Stories depict that either seven days or seven years later, he began to speak, and the first sentence he uttered was, “my feet have wan- dered in the purple palace of the [immortals], my name is recorded in the capital of the jade emperor.”He followed in his father’s footsteps and became a member of the imperial court, becoming a general in the Han army. He fought and was defeated by the Tibetans, therefore having him to flee into the mountains, where he came across an old man in a spiritual sanctuary. From there he learned the ways of alchemy and immortality. With his knowledge of alchemy, wielding a magic fan, he began turning stones into silver and gold coins and in doing saved people from famine and poverty. There are two stories that depict how he became one of the immortals. In the first, it was in his continuous use of the immortal powers and his magical fan that eventually caused his descent into the shimme- ring cloud of the immortals. In the second, he was meditating near a wall of his hermitage when all of a sudden it collapsed. Behind the wall was a jade vessel that took him as an immortal to the shimmering cloud.

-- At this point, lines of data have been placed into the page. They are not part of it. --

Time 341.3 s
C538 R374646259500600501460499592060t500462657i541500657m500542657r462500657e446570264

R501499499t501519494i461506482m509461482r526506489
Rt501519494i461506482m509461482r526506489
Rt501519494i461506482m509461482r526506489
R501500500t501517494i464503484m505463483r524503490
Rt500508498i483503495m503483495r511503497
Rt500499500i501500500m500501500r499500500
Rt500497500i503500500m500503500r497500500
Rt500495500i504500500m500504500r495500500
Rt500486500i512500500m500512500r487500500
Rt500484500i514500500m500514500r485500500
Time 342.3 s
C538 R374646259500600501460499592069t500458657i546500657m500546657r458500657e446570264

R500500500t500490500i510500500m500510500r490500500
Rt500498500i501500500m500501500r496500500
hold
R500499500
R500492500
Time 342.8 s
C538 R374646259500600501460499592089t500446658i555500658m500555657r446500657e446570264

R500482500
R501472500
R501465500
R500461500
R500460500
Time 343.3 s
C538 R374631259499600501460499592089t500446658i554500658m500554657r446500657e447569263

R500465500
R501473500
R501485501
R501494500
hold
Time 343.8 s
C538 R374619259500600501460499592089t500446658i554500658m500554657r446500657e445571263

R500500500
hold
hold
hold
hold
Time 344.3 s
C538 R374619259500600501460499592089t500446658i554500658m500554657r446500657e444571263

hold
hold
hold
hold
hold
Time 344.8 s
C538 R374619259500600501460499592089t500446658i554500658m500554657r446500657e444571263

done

He is usually depicted as a fat man with a bare belly, sometimes holding a peach in his hand. His symbol is the fan, with which he is believed to revive the souls of the dead. In Dehua pottery, the figure of Zhongli Quan is usually portrayed as a merry drinker, and is often mistaken for the poet Li Bai, who also liked to drink.
Dr Carlo Maria Franzero born in Torino in 1892 and died in London in 1986. He was an Italian who studied until 1915 in his hometown, and settled in London and built up an international reputation as a journalist and author. At the beginning of World War II , he fled from Mussolini and Italy , and in England he found his second home. There he worked from 1941 to 1946 as a journalist for the Daily Telegraph . After the war he remained in London , where in 1950 he undertook the task of a foreign correspondent for Time . In addition , he wrote books on historical and literary topics (a biography of Oscar Wilde and an essay on exile of the poet Ugo Foscolo) . The novel he wrote about Cleopatra VII was the main inspiration for the screenplay of 1963 by Joseph L. Mankiewicz staged in the film that he saw Elizabeth Taylor starred in the title role : Cleopatra. Franzero, also known under the alias of Charles Marie Franzero , was a member of the PEN Club and the Order of Merit of the Italian Republic.
Dr Franzero’s first contact with Chinese porcelain was during his visit to China as a budding writer in the far away years of 1921 – 22. However, it was not until 1932 that he was in a position to start buying Chinese porcelain at first modestly in the Caledonian Market. But his serious collecting dates from the war years when his articles in the Daily Telegraph, afterwards published in book form, brought him some affluence. He came to know the dealers and recalls with pleasure the hours he spent with Edgar and Leonard Bluett, ‘that charming man’ Peter Sparks, ‘old Hancock’ and H. R. N. Norton, who, Dr Franzero tells us, used to say his initials stood for ‘His Royal Nothingness’. He says they all seemed to enjoy treating him like a pupil and from them he learnt how to distinguish real quality. It was at this time he acquired his taste for wares enamelled in three colours on biscuit and Fukien blanc-de-Chine. Dr Franzero emphasizes that his self-imposed rule in collecting has been to be guided solely by taste and to accept a degree of damage if a piece is of sufficient quality and beauty.”